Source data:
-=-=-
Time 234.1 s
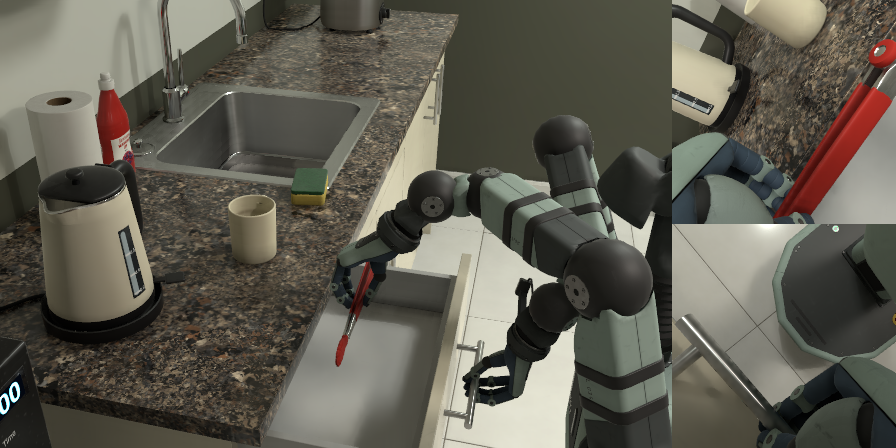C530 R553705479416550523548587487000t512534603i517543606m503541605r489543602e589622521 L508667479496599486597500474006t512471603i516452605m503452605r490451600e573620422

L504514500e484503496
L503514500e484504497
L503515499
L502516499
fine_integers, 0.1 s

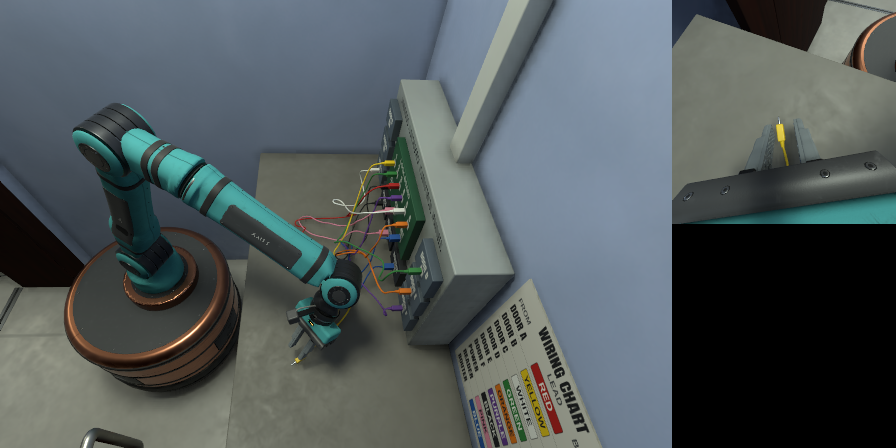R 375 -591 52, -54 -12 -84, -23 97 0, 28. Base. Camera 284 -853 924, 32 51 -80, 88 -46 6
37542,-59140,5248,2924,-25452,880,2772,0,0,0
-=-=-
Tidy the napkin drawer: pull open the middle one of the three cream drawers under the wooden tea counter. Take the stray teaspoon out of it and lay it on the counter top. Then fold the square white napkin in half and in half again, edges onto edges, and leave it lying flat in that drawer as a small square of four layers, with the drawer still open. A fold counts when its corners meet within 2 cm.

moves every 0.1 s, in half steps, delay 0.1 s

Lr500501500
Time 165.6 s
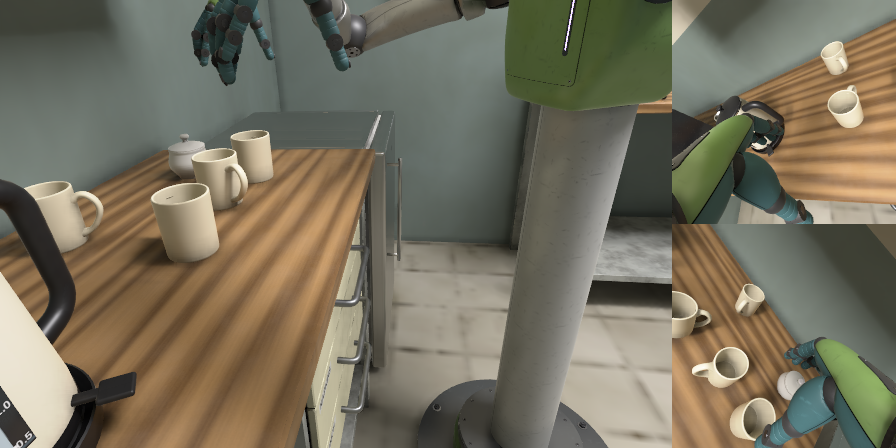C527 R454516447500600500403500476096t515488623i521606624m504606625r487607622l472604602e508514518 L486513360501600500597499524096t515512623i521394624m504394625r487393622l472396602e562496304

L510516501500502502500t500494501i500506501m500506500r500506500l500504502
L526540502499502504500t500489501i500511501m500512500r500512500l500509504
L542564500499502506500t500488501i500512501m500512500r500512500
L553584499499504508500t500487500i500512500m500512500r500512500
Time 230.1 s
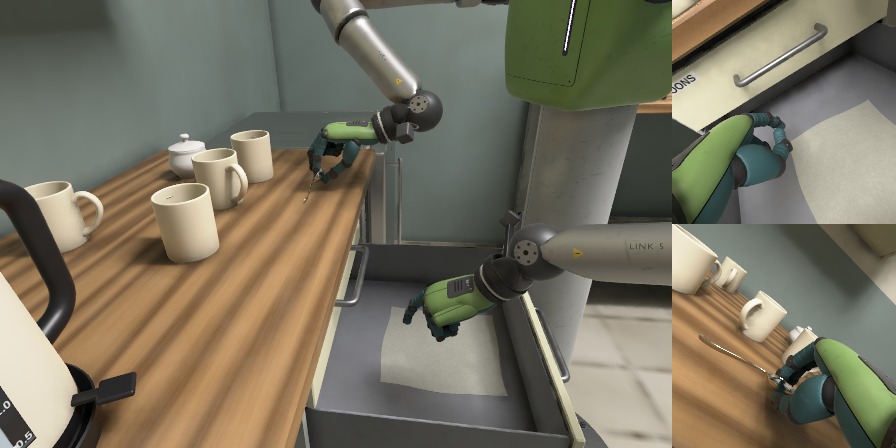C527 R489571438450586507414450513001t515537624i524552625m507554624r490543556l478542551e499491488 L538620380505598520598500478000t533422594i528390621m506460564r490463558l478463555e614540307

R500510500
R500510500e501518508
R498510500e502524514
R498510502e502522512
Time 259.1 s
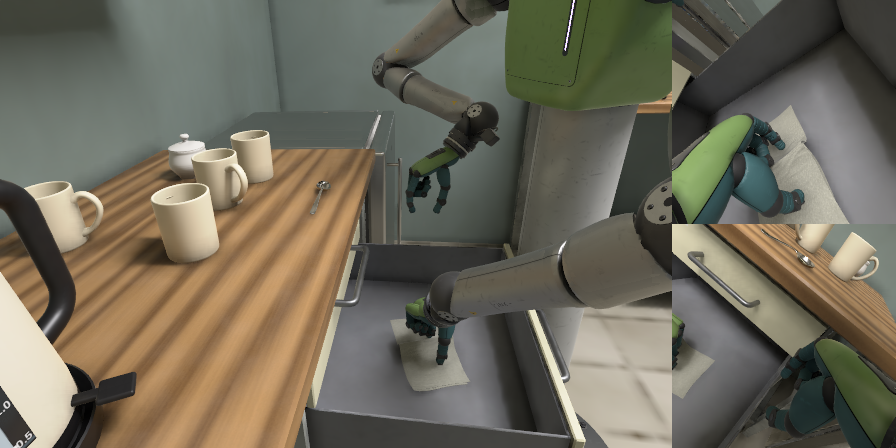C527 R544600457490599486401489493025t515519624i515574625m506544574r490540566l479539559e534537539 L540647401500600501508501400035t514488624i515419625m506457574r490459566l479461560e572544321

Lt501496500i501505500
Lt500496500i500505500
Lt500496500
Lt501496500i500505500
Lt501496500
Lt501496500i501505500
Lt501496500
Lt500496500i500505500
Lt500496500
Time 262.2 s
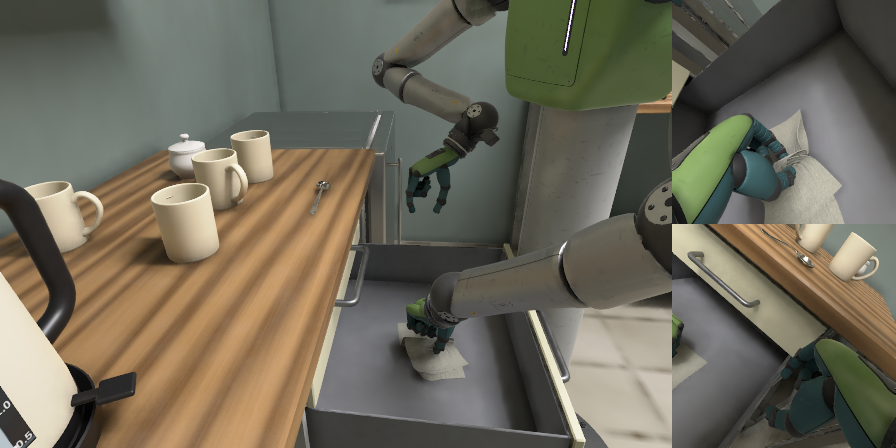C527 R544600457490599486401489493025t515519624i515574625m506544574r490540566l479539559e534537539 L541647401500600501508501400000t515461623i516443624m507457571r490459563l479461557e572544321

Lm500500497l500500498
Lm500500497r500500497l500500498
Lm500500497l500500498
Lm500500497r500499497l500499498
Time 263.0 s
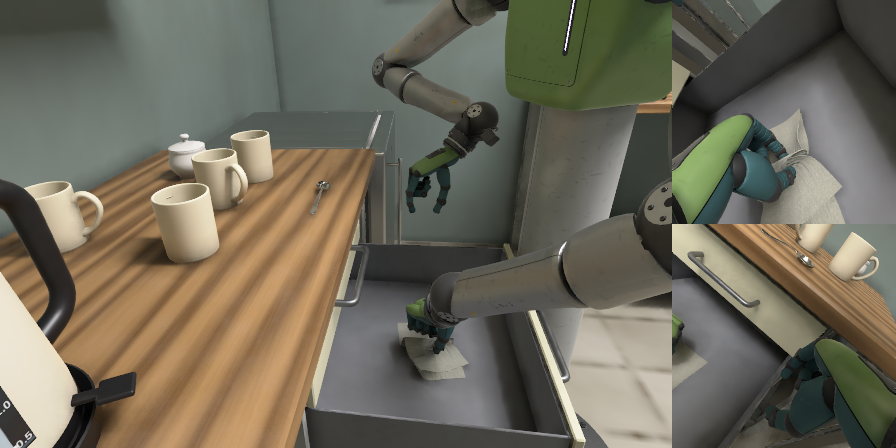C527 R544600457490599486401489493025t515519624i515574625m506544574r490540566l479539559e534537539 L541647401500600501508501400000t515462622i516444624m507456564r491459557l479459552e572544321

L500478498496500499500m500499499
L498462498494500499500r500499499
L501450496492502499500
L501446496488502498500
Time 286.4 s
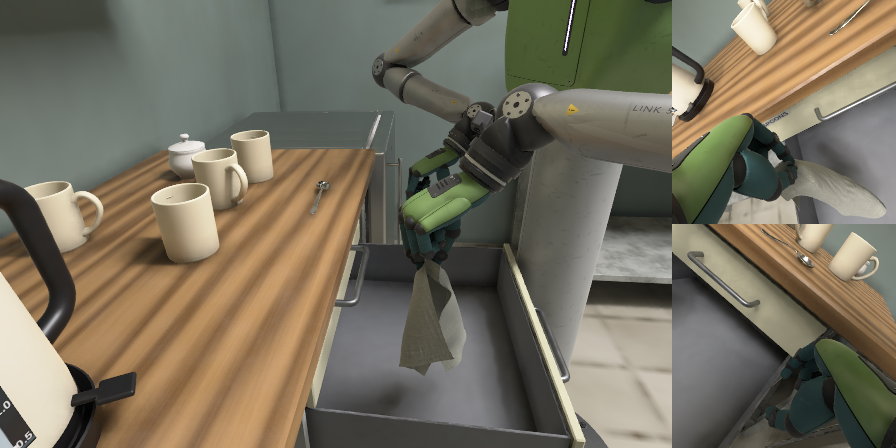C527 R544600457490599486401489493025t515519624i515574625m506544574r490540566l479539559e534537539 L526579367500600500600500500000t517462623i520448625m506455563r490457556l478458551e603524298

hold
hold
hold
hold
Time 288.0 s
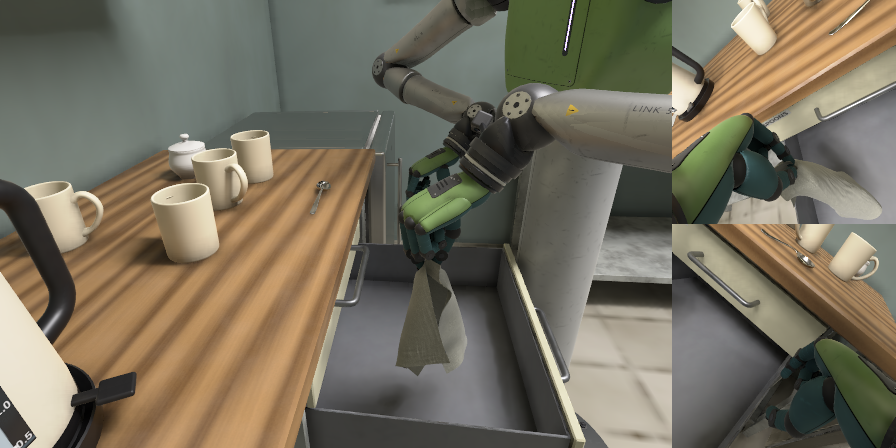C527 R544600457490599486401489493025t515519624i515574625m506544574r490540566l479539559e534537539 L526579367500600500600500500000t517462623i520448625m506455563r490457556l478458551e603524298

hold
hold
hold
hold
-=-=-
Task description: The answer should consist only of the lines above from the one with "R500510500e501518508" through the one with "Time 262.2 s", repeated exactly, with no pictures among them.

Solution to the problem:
R500510500e501518508
R498510500e502524514
R498510502e502522512
Time 259.1 s
C527 R544600457490599486401489493025t515519624i515574625m506544574r490540566l479539559e534537539 L540647401500600501508501400035t514488624i515419625m506457574r490459566l479461560e572544321

Lt501496500i501505500
Lt500496500i500505500
Lt500496500
Lt501496500i500505500
Lt501496500
Lt501496500i501505500
Lt501496500
Lt500496500i500505500
Lt500496500
Time 262.2 s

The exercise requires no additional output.